On Mon, Mar 25, 2019 at 8:29 PM Christoph Hellwig <hch@xxxxxxxxxxxxx> wrote:
>
> On Mon, Mar 25, 2019 at 06:18:45PM +0530, Anup Patel wrote:
> > We trying to addresses following issues in current code:
> > 1. The current setup_vm() maps all possible kernel virtual addresses (128GB
> > on 64bit system and 1GB on 32bit system). The amount RAM present on
> > real systems might be much less so we should not have kernel mappings for
> > non-existent RAM. Of course, we don't know amount of RAM available in
> > setup_vm() so we have to split page table setup in two parts and do minimal
> > required mapping in setup_vm().
>
> Why do you even care about kernel mappings for non-existant ram.

We care because there will always be some buggy kernel driver/code going
out-of-bound and accessing non-existent RAM. If we by default map all
possible kernel virtual address then behaviour of buggy accesses will be
unpredictable.

Further, I think we should also make .text and .rodata sections of kernel
as read-only. This will protect kernel code and rodata.

Above things add more debugablity to kernel and also help us catch bugs
faster.

>
> > 2. NOMMU kernel requires a swapper_pg_dir with identity mapping (VA == PA)
>
> Bullshit. nommu per defintion does not have page tables, and thus

Yes, I know but we did see a kernel crash in-absence of kernel page table
with identity mappings.

>
> > 3. For both NOMMU with tiny memory and MMU with tiny memory, the current
> > setup_vm() is not allowing us to place kernel on non-2M (or non-4M) aligned
> > addressed there by causing memory below kernel to be wasted.
>
> As mentioned a few times - nommu per defintion does not have page
> tables, and in my uptodate nommu port none of this code is even compiled
> in. If someone still compiles that code in some codebase that is just
> a bug that needs to be fixed.
>
> For MMU with tiny memory is is a theoretical case, but I still haven't
> seen a good rationale why we'd care for that case.

Lot of RISC-V systems being built today target resource constraint
use-cases (such as IoT or embedded) where more RAM is more
cost and more power.

It is very useful to have Linux RISC-V run on just few MBs (if possible).

>
> > 4. For MMU based kernel, the current setup_vm() is hard-wired for fixed 2M
> > mapping size. It will require more changes if we want to do 1G mappings.
>
> And why do we care?

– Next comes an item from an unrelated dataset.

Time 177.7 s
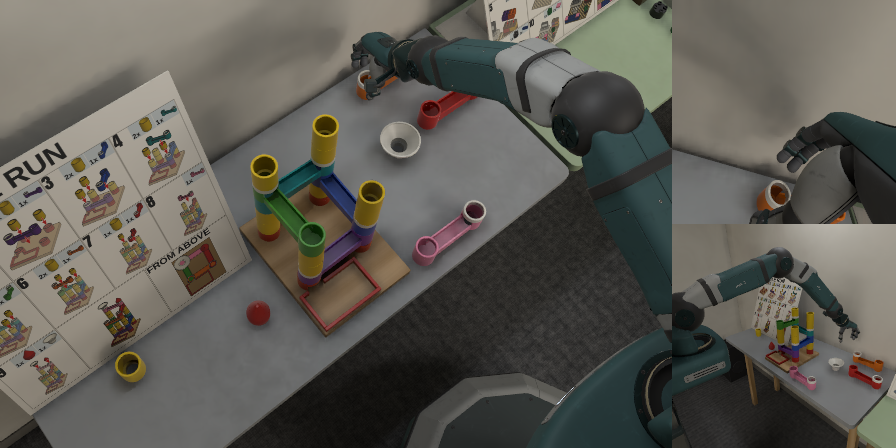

Even if we come up with a good reason for 1G
> mappings we'd better find a way to select it at run time and not require
> a gazillion of options to select how to map the kernel.

1G mappings will give better performance compared 2M mappings.

This will be very useful for performance hungry system with lot of RAM.

This patch selects 1G or 2M mapping at runtime based on load address
alignment.

Regards,
Anup